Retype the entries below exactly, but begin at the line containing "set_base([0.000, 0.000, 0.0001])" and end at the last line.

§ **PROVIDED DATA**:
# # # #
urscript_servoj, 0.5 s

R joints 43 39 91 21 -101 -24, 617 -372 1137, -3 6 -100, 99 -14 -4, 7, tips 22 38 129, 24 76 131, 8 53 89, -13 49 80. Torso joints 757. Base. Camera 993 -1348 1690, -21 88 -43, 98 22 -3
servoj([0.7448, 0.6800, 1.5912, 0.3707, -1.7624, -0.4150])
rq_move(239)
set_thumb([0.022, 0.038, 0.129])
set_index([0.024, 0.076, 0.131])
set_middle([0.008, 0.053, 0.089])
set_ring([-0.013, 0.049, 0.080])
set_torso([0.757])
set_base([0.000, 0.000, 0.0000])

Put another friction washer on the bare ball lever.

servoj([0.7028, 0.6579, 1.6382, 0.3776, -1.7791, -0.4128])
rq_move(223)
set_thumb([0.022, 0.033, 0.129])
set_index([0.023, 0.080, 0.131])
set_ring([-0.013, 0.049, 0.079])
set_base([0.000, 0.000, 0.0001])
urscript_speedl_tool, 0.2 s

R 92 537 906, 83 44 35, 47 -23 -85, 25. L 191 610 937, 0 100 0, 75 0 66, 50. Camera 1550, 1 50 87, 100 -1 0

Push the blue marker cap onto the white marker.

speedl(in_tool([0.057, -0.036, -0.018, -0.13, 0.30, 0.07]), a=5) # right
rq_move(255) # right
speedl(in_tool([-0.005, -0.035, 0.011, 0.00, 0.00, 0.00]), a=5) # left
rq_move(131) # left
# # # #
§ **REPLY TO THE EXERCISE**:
set_base([0.000, 0.000, 0.0001])
urscript_speedl_tool, 0.2 s

R 92 537 906, 83 44 35, 47 -23 -85, 25. L 191 610 937, 0 100 0, 75 0 66, 50. Camera 1550, 1 50 87, 100 -1 0

Push the blue marker cap onto the white marker.

speedl(in_tool([0.057, -0.036, -0.018, -0.13, 0.30, 0.07]), a=5) # right
rq_move(255) # right
speedl(in_tool([-0.005, -0.035, 0.011, 0.00, 0.00, 0.00]), a=5) # left
rq_move(131) # left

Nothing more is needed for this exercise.